“And will stay there, because I have fallen in love with Miss Drake. What I feel for her is quite different from anything I ever felt for a woman before, including Helena, paragon though she is. I love Prudence enough to die for her, Richard. I have already asked her to marry me.”
“Oh, dear God!” Richard groaned, but his voice was full of genuine sympathy. Then he laughed. “You might have been better to nurse an undying passion for my wife for the rest of your life, my dear boy. Father thought Helena an unsuitable enough addition to the family, and you are the apple of his jaundiced eye. He wants to see you wed to one of the Salisbury girls. What the hell is the Earl of Acton going to make of the marriage of the Honorable Henry Acton to a Scottish governess?”
“Don’t worry!” Harry kept his tone remote and carefully casual. “The issue isn’t going to arise. Prudence refused me. In the meantime, none of this is going anywhere toward solving the present crisis. What the hell are we going to do about little Lord Dunraven and his wicked guardian?”
Richard sat back. “What, other than the fears of Miss Drake, leads you to believe that Belham is a villain, Harry?”
“Simple. He denied any knowledge of the man with the eye-patch. I didn’t make that up. The man was asking after Prudence and Bobby in Argyle. That’s why she fled. Then he was on our heels all the way down through England.
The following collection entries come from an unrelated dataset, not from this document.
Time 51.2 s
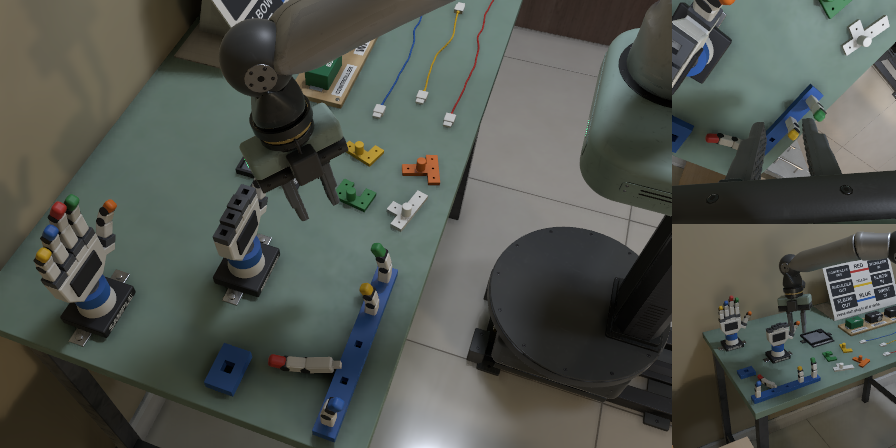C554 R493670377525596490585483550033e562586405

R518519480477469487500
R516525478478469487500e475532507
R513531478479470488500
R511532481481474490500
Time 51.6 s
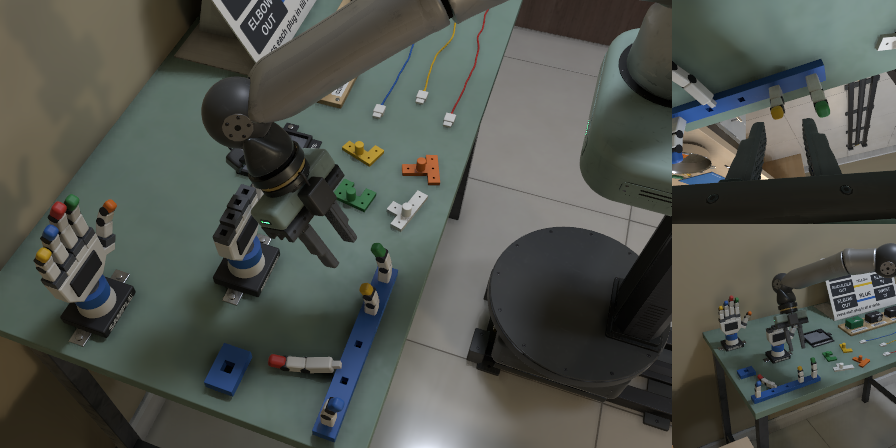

I saw him myself in Carlisle. If you need any more proof, he tried to snatch Bobby in Oxford. If I hadn’t knocked him out, he would have escaped with the child. I don’t trust the marquess, Richard, and the risks are too great. Think how you would feel, if any harm befell that child under this roof!”
Richard stared thoughtfully at the fire. “Of course, it can’t be risked. I do see that. But Belham has been my guest for several days. Indeed, I like him. He’s a man of very real intelligence and sensibility. If he’s planning to murder a child, then he’s a damned fine actor. But Belham’s legal control of Lord Dunraven is absolute. What do you intend to do?”
Harry grinned. “I wrote to Mother from Oxford. She’s the only person I know who has the power to stand up to a marquess. My plan was to wait here for her to arrive from London to see if I could persuade her to take Lady Dunraven’s side. Surely grounds could be found to have the guardianship changed?”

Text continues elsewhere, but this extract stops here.